Bien que les autorités américaines insistent sur le fait que les troupes de service actif ne seront utilisées que dans des rôles de « soutien logistique » et non pour traquer les immigrés, personne ne devrait prendre ces affirmations pour argent comptant. Elles visent à masquer le fait que le déploiement constitue une violation fondamentale des principes démocratiques fondamentaux, résumée dans la loi Posse Comitatus, qui interdit à l’armée américaine de mener des opérations de maintien de l’ordre sur le sol américain.

Le secrétaire du Département de la sécurité intérieure (Department of Homeland Security – DHS), Kirstjen Nielsen, a résumé la pensée qui sous-tendait le déploiement des troupes et a déclaré à Fox News : « Nous n’avons actuellement aucune intention de tirer sur des personnes, toutefois, elles seront appréhendées. Mais je prends aussi mes officiers et agents, leur sécurité personnelle, extrêmement au sérieux. Ils ont bien sûr la capacité de se défendre. »

La déclaration de Nielsen constitue une menace flagrante de libérer des forces armées contre des travailleurs immigrés – hommes, femmes et enfants – s’approchant de la frontière américaine pour chercher refuge et asile. Des politiques sont en train d’être mises en place sous lesquelles des scènes de massacre qui se sont déroulées à la frontière entre Israël et le territoire palestinien occupé de Gaza peuvent être recréées le long du Rio Grande.

La situation « hors-la-loi » du gouvernement américain est en outre exposée dans une série de mesures préparées par la Maison-Blanche, le ministère de la Justice et le département de la sécurité intérieure (DHS) afin d’imposer un déni général du droit des personnes originaires d’Amérique centrale de demander l’asile aux États-Unis.

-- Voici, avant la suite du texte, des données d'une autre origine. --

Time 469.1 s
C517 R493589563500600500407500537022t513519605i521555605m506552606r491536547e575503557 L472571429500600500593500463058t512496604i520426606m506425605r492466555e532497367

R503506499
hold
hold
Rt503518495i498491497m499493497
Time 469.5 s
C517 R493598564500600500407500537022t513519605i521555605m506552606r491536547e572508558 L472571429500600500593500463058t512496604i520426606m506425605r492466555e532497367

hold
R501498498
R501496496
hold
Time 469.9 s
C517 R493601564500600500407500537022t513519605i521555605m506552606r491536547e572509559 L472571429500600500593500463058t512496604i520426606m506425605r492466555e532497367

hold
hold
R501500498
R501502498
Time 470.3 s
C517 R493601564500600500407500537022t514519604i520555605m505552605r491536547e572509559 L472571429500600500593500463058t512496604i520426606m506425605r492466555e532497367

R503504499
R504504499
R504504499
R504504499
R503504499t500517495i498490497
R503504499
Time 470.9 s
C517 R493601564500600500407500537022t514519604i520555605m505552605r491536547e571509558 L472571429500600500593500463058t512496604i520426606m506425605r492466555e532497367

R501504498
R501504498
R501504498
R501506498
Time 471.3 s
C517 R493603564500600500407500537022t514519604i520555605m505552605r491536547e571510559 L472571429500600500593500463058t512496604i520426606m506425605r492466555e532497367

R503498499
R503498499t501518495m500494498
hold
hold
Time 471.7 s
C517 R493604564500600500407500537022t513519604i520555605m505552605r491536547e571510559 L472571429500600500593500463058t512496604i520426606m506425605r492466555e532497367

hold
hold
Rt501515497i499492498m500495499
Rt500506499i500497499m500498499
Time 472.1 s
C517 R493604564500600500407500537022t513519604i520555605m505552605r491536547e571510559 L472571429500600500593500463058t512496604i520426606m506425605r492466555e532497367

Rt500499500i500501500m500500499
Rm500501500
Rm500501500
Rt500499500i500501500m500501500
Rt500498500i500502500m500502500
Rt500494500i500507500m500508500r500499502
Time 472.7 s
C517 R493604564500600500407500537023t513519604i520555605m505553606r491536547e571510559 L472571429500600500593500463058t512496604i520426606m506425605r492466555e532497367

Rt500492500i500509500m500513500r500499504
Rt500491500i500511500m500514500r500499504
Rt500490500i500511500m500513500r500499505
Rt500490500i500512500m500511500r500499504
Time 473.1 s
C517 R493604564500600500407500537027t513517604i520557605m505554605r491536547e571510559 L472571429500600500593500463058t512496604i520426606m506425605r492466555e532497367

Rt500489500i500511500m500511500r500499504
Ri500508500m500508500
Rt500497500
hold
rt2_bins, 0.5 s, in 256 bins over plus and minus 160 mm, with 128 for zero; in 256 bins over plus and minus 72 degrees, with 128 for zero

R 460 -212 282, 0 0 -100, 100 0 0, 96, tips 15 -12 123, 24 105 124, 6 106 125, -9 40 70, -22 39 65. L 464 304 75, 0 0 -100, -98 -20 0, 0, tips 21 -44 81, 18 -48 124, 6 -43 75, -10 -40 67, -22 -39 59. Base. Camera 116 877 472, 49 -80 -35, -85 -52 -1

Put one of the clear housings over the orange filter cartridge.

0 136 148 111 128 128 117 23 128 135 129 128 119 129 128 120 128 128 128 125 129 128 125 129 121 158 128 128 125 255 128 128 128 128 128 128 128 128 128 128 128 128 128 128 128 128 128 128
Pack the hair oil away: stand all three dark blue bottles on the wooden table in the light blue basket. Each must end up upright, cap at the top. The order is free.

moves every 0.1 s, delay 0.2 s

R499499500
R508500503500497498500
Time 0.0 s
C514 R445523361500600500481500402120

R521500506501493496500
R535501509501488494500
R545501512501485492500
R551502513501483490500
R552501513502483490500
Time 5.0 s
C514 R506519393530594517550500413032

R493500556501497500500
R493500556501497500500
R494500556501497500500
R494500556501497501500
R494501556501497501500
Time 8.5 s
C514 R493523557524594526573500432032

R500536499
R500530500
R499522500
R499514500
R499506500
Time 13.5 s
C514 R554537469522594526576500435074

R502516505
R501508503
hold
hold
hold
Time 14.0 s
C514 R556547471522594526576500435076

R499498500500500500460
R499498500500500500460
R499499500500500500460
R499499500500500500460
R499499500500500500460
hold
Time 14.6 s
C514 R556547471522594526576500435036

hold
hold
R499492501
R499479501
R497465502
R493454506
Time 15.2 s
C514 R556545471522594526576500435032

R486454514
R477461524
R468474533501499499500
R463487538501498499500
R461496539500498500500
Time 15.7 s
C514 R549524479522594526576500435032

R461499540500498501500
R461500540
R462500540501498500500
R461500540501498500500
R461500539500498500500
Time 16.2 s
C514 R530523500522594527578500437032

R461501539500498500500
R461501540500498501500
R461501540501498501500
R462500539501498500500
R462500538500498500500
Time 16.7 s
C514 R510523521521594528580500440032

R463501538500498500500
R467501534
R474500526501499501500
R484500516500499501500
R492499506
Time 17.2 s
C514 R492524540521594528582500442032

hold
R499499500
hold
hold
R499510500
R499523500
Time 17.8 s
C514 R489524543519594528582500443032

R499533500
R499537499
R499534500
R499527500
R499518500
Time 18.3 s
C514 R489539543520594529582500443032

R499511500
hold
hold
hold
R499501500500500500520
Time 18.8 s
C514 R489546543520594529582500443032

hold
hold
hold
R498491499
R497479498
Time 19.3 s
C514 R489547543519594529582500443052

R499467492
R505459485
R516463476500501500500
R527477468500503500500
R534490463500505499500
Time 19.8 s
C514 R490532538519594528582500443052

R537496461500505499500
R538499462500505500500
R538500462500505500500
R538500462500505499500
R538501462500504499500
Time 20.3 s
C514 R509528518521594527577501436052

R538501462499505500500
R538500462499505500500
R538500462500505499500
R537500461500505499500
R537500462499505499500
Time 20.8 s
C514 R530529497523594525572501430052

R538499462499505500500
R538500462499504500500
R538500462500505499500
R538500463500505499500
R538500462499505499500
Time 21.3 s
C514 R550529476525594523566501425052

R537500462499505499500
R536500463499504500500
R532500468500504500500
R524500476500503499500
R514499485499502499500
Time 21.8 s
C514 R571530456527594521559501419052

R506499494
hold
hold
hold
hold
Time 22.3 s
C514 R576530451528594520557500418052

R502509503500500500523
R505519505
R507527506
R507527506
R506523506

Des sources de l’Administration ont indiqué que Trump s’apprête à émettre deux décrets dès la semaine prochaine. L’un d’entre eux imposerait une interdiction d’entrée des gens de l’Amérique centrale, à l’instar de l’interdiction de voyager anti-musulmans imposée auparavant par le gouvernement américain. La seconde refuserait sommairement l’asile à toute personne d’Amérique centrale atteignant la frontière américaine. Ces politiques constituent une répudiation du droit international concernant le traitement des réfugiés et font des États-Unis d’États voyous.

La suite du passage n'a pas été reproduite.